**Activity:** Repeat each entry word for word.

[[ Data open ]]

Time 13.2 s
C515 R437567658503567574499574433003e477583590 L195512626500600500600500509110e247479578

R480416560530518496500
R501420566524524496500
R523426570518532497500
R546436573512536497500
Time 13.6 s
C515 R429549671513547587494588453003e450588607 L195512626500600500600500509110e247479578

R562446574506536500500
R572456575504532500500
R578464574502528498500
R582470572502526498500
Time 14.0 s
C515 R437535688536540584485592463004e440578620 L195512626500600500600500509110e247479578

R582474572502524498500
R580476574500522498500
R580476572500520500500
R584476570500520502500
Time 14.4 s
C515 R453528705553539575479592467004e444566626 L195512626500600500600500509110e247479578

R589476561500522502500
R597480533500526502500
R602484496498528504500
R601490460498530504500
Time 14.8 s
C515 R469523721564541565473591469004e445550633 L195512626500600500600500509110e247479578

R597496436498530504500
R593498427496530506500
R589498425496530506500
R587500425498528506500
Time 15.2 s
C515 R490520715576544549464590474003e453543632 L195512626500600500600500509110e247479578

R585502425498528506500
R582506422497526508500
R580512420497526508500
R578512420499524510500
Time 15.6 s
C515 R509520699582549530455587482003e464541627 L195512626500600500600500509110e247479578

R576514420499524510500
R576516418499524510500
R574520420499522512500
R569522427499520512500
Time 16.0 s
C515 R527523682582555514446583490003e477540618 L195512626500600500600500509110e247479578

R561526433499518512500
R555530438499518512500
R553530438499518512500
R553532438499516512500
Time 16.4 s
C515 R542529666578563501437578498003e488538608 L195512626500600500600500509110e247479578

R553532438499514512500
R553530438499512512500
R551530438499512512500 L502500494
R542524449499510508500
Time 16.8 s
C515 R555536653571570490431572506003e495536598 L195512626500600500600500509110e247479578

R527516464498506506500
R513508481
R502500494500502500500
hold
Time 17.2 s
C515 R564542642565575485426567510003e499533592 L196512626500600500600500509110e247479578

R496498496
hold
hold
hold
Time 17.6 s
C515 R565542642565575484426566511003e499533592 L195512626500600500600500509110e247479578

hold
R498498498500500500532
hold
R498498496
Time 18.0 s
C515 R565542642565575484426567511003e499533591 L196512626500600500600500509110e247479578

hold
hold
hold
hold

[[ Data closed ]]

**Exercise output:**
Time 13.2 s
C515 R437567658503567574499574433003e477583590 L195512626500600500600500509110e247479578

R480416560530518496500
R501420566524524496500
R523426570518532497500
R546436573512536497500
Time 13.6 s
C515 R429549671513547587494588453003e450588607 L195512626500600500600500509110e247479578

R562446574506536500500
R572456575504532500500
R578464574502528498500
R582470572502526498500
Time 14.0 s
C515 R437535688536540584485592463004e440578620 L195512626500600500600500509110e247479578

R582474572502524498500
R580476574500522498500
R580476572500520500500
R584476570500520502500
Time 14.4 s
C515 R453528705553539575479592467004e444566626 L195512626500600500600500509110e247479578

R589476561500522502500
R597480533500526502500
R602484496498528504500
R601490460498530504500
Time 14.8 s
C515 R469523721564541565473591469004e445550633 L195512626500600500600500509110e247479578

R597496436498530504500
R593498427496530506500
R589498425496530506500
R587500425498528506500
Time 15.2 s
C515 R490520715576544549464590474003e453543632 L195512626500600500600500509110e247479578

R585502425498528506500
R582506422497526508500
R580512420497526508500
R578512420499524510500
Time 15.6 s
C515 R509520699582549530455587482003e464541627 L195512626500600500600500509110e247479578

R576514420499524510500
R576516418499524510500
R574520420499522512500
R569522427499520512500
Time 16.0 s
C515 R527523682582555514446583490003e477540618 L195512626500600500600500509110e247479578

R561526433499518512500
R555530438499518512500
R553530438499518512500
R553532438499516512500
Time 16.4 s
C515 R542529666578563501437578498003e488538608 L195512626500600500600500509110e247479578

R553532438499514512500
R553530438499512512500
R551530438499512512500 L502500494
R542524449499510508500
Time 16.8 s
C515 R555536653571570490431572506003e495536598 L195512626500600500600500509110e247479578

R527516464498506506500
R513508481
R502500494500502500500
hold
Time 17.2 s
C515 R564542642565575485426567510003e499533592 L196512626500600500600500509110e247479578

R496498496
hold
hold
hold
Time 17.6 s
C515 R565542642565575484426566511003e499533592 L195512626500600500600500509110e247479578

hold
R498498498500500500532
hold
R498498496
Time 18.0 s
C515 R565542642565575484426567511003e499533591 L196512626500600500600500509110e247479578

hold
hold
hold
hold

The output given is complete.